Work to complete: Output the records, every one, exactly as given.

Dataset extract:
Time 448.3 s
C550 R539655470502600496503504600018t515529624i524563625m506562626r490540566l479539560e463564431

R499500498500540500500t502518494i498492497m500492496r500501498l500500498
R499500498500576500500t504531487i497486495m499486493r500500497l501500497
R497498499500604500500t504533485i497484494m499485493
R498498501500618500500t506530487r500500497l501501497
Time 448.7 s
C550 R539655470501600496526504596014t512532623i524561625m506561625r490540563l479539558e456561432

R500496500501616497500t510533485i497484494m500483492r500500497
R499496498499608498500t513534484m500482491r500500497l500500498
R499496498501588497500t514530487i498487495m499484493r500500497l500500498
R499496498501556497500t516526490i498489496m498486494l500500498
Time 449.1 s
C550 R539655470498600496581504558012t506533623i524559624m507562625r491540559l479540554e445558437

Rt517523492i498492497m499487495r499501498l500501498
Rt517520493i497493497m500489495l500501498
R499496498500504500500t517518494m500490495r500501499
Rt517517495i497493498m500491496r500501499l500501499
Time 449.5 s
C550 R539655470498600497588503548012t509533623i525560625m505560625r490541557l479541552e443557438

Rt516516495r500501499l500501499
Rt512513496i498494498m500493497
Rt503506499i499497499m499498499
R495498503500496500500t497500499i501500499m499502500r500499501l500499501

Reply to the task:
Time 448.3 s
C550 R539655470502600496503504600018t515529624i524563625m506562626r490540566l479539560e463564431

R499500498500540500500t502518494i498492497m500492496r500501498l500500498
R499500498500576500500t504531487i497486495m499486493r500500497l501500497
R497498499500604500500t504533485i497484494m499485493
R498498501500618500500t506530487r500500497l501501497
Time 448.7 s
C550 R539655470501600496526504596014t512532623i524561625m506561625r490540563l479539558e456561432

R500496500501616497500t510533485i497484494m500483492r500500497
R499496498499608498500t513534484m500482491r500500497l500500498
R499496498501588497500t514530487i498487495m499484493r500500497l500500498
R499496498501556497500t516526490i498489496m498486494l500500498
Time 449.1 s
C550 R539655470498600496581504558012t506533623i524559624m507562625r491540559l479540554e445558437

Rt517523492i498492497m499487495r499501498l500501498
Rt517520493i497493497m500489495l500501498
R499496498500504500500t517518494m500490495r500501499
Rt517517495i497493498m500491496r500501499l500501499
Time 449.5 s
C550 R539655470498600497588503548012t509533623i525560625m505560625r490541557l479541552e443557438

Rt516516495r500501499l500501499
Rt512513496i498494498m500493497
Rt503506499i499497499m499498499
R495498503500496500500t497500499i501500499m499502500r500499501l500499501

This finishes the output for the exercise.